Posted by Dirck on 4 July, 2012

This is, I think, the last reference I’ll make to the efforts of the past vacation, and unlike yesterday’s entry, I am without a blush bragging.

This was, in fact, about the first thing I got stuck into once I’ve finished with my cycle in the hyperbaric chamber to avoid the bends that the end of The Regular Job might bring on.  It was also, I must assume, thus preserved from the dunderhead affliction that I’ve spoken of in the past two entries.  That’s a good thing, as it happens, because the pen I worked on was not mine, and so wandering through the gardens of my fancy really wasn’t on.

The pen was a Waterman Maestro (and the fact that I had it in the house gave me an excuse to run up a page for the model) which had been dropped.  Here’s a picture of the problem:

Peace? Victory? Two? The pen never explained the gesture.

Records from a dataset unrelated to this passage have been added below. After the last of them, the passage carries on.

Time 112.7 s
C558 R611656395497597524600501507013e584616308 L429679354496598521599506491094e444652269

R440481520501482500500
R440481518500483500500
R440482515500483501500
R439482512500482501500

This picture, as most of the ones I take for the purpose, doesn’t really show the problem so well.  To illustrate the damage, press the first two fingers on your hand (either one) against a table so the bend back to the point where the tension just begins to be uncomfortable.  It’s not optimal for the function of a pen, to be honest.

The work on this pen is a bit of a marker to the end of a period in my life, as it’s the last item of point-work I took on before publicly admitting that I will take on point work.  This and the previous few I undertook were predicated on either the pen’s owner asking if I could and finding, “Well… I’ll try, but if it looks like I’m going to wreck it I’m stopping” a sufficient surety, or on the pen’s owner lamenting the semi-destruction of a pen in a forum and not panicking when I sidled up to them in a chat message with something like, “Say, how’d you like to let me practice on your pen?  No charge!”  The owner of the Maestro was in this latter camp, and his bravery has been rewarded thus:

Those wishing to find fault may start with the plating that flaked off during the procedure.  Pray note, though, that the stuff missing around the section was off when I got it, and the owner was warned it was a likely consequence.

Now, I start off by saying that I’m bragging, but I have to put a caveat on the horn-tooting; I’ve not yet heard back from the owner.  I thought the pen tested out pretty well, but I am as capable of self-deception as the next guy– about 38% of the articles here are sterling proofs of my own fallibility in this area.  It may be that what I think was darn good work turns out to be a grave disappointment to one who know the pen before the fall.  I may brag unrestrictedly only of the owner says “Bang-up job!  Superb! &ct!”… and really, even then, I shouldn’t.  Something else I contemplate fairly regularly here is the ongoing willingness of the gods to punish hubris, and I’ve read enough classical literature to know that I want to stay well clear of the muzzle of that particular gun.

…and because I know some of my intermittent readers have backgrounds in metalwork and/or armouring, I’ll own up to the mis-use of technical terms in the title.  I burnished that point; clearly it’s not been chased at all.

Today’s pen: Sheaffer Admiral
Today’s ink: Mont Blanc Royal Blue


One Response to “Chasing a Point”

  1. I brag a very little, perhaps. From a subsequent email sent by the client:
    “I have to say that you exceeded my expectations. I am very pleased to be able to return my pen to its rightful place in my shirt pocket.”